I propose to deal in this chapter with the difficulties or dangers which beset the path of the story-teller, because, until we have overcome these, we cannot hope to bring out the full value of the story.
The difficulties are many, and yet they ought not to discourage the would-be narrators, but only show them how all-important is the preparation for the story, if it is to have the desired effect.
I propose to illustrate by concrete examples, thereby serving a twofold purpose: one to fix the subject more clearly in the mind of the student, the other to use the art of story-telling to explain itself.
I have chosen one or two instances from my own personal experience. The grave mistakes made in my own case may serve as a warning to others who will find, however, that experience is the best teacher. For positive work, in the long run, we generally find out our own method. On the negative side, however, it is useful to have certain pitfalls pointed out to us, in order that we may save time by avoiding them. It is for this reason that I sound a note of warning.

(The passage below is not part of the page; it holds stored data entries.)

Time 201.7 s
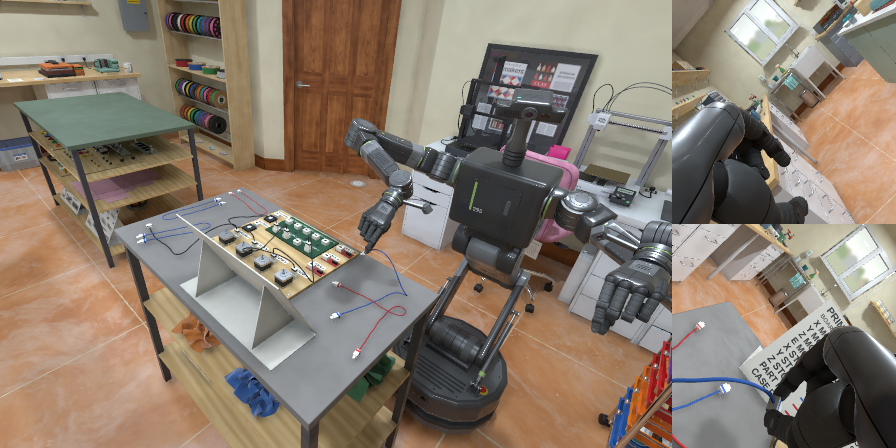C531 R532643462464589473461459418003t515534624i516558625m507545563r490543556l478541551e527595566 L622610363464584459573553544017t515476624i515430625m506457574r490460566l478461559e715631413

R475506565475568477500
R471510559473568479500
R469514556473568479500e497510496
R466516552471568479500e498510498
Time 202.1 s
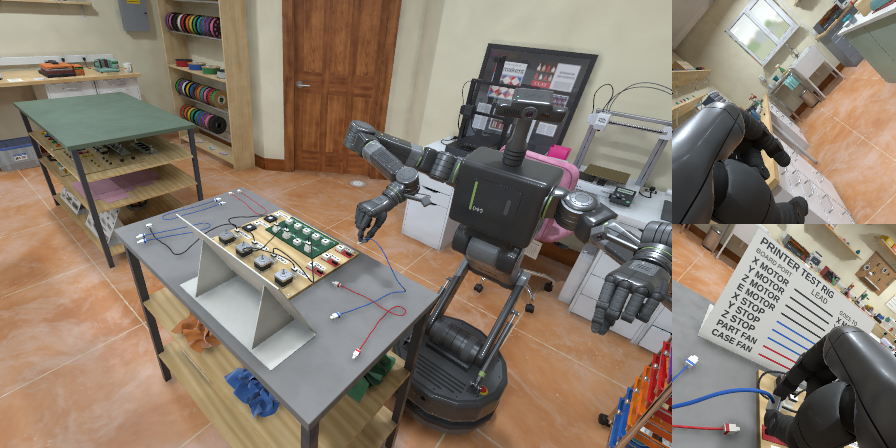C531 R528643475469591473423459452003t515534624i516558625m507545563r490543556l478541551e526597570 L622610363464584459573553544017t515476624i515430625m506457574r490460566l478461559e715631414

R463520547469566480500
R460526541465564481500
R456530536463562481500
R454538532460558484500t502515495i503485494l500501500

1. There is the danger of side issues. An inexperienced story- teller is exposed to the temptation of breaking off from the main dramatic interest in a short exciting story in order to introduce a side issue which is often interesting and helpful but which must be left for a longer and less dramatic story. If the interest turns on some dramatic moment, the action must be quick and uninterrupted, or it will lose half its effect.
I had been telling a class of young children the story of Polyphemus and Ulysses, and just at the most dramatic moment in the story some impulse for which I cannot account prompted me to go off on a side issue to describe the personal appearance of Ulysses.

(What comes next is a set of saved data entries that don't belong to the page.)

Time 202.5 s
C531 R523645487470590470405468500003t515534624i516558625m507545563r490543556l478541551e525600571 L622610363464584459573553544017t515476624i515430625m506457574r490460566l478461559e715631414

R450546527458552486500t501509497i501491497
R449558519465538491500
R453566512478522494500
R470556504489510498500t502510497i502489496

The children were visibly bored, but with polite indifference they listened to my elaborate description of the hero. If I had given them an actual description from Homer, I believe that the strength of the language would have appealed to their imagination (all the more strongly because the might not have understood the individual words) and have lessened their disappointment at the dramatic issue being postponed; but I trusted to my own lame verbal efforts, and signally failed. Attention flagged, fidgeting began, the atmosphere was rapidly becoming spoiled in spit of the patience and toleration still shown by the children. At last, however, one little girl in the front row, as spokeswoman for the class, suddenly said: "If you please, before you go on any further, do you mind telling us whether, after all, that Poly . . . [slight pause] . . . that . . . [final attempt] . . . Polyanthus died?"
Now, the remembrance of this question has been of extreme use to me in my career as a story-teller. I have realized that in a short dramatic story the mind of the listeners must be set at ease with regard to the ultimate fate of the special Polyanthus who takes the center of the stage.

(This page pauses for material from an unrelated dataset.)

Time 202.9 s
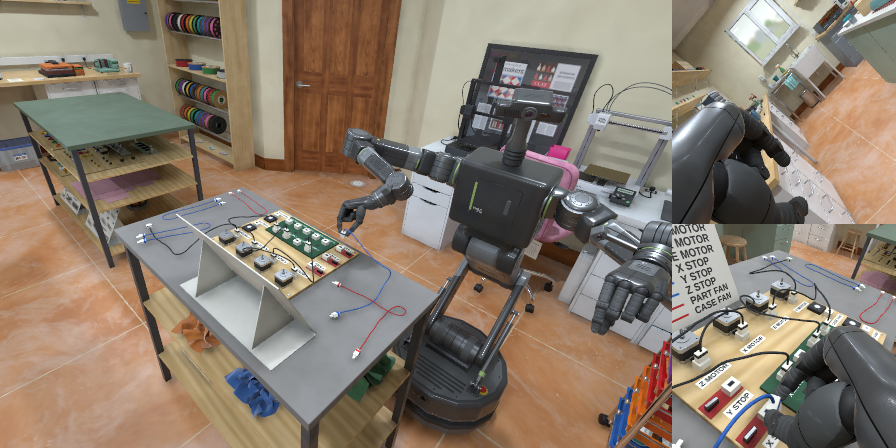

I remember, too, the despair of a little boy at a dramatic representation of "Little Red Riding-Hood," when that little person delayed the thrilling catastrophe with the Wolf, by singing a pleasant song on her way through the wood. "Oh, why," said the little boy, "does she not get on?" And I quite shared his impatience.
This warning is necessary only in connection with the short dramatic narrative. There are occasions when we can well afford to offer short descriptions for the sake of literary style, and for the purpose of enlarging the vocabulary of the child. I have found, however, in these cases, it is well to take the children into your confidence, warning them that they are to expect nothing particularly exciting in the way of dramatic event. They will then settle down with a freer mind (though the mood may include a touch of resignation) to the description you are about to offer them.